Test the waters of free agency (tepid at best) or make a decision to carry on by going after four, six or eight or even 12 new members.

If you are a member of the American Athletic Conference this morning,  you are facing a tough choice.

Try and expand to 14, 16 or even 20 teams by expanding your footprint into Big 12 territory and beyond..

If I am Big 12 commissioner Bob Bowlsby this is what I do AFTER I settle the money buyout that will allow SEC bound members Oklahoma and Texas to leave by the start of next season.

I go big--from 8 to  14 teams--by asking UCF and UCF and Cincinnati to come to my party..--which would give you a footprint in Florida and a top tier team in  Cincinnati.

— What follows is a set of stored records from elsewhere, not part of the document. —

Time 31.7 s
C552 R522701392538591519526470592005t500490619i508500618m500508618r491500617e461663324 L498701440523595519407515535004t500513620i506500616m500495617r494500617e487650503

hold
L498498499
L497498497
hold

But then I would go radical.

 I would convince  Navy to move from the AAC, entice Army to leave its independence status in football and give myself western exposure by going after Air Force.

Combined, the three service academies have more market value than  any teams the AAC could pick up.

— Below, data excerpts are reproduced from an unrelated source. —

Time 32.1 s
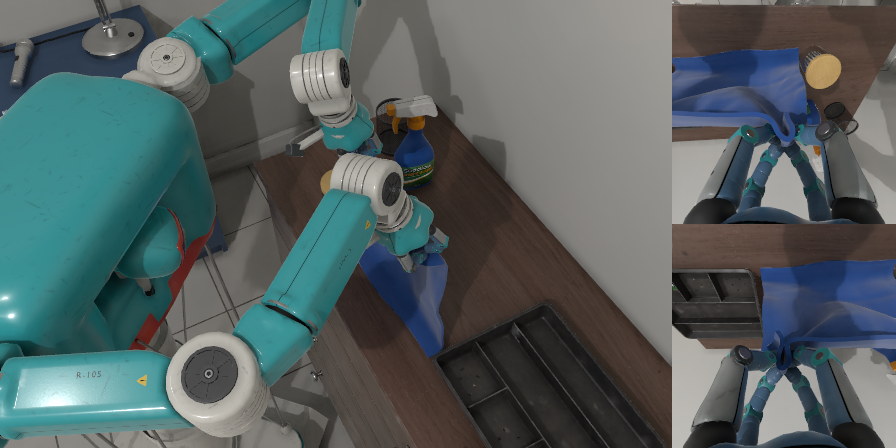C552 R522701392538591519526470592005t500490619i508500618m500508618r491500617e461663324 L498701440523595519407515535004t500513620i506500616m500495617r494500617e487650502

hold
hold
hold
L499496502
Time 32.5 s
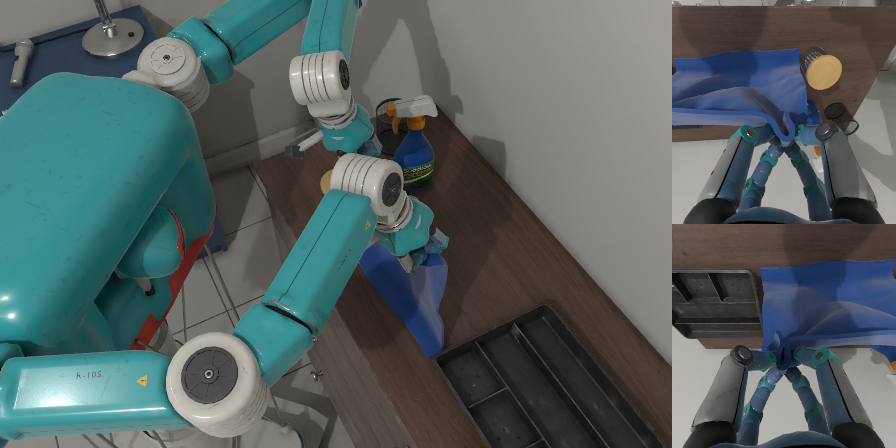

It would give the conference a great rivalry game in Army-Navy, which could  use as a lead rivalry weekend game, which could arguably also be the best rivalry in the  Big 12.

There would have to be some heavy negotiations about television right fees and the danger of the Atlantic Coast Conference could make a late run to go to 16 with an Army-Navy addition, but that might be too fast a lane for both schools preference as a football only presence.

The Big 12 could go to 16 teams by adding those six schools and then also go after Memphis and Boise State.

For AAC commissioner MIke Aresco, the choices are more limited. 

It seems unlikely that any Big 12 school will want to join the AAC.

Aresco's best and perhaps only move would be to attempt to form a 20 team mega conference COMBINING the AAC's 11 teams and the Big 12's 8 teams and then adding one more team (Army, Air Force,  BYU,  Boise State?) for a 20 team, 5 pod set up.

 Before any of that can happen, however, the Big 12 has to establish the exit fees for Oklahoma and Texas and get them out of the hen house ASAP.

It then has to determine that NONE of the remaining 8 Big 12 schools has enough market value to entice any serious free agent bids.

Once that issue is settled, the make up of the Big 12 and  AAC can be settled.

If I were the Big 12, I would use the military maneuver.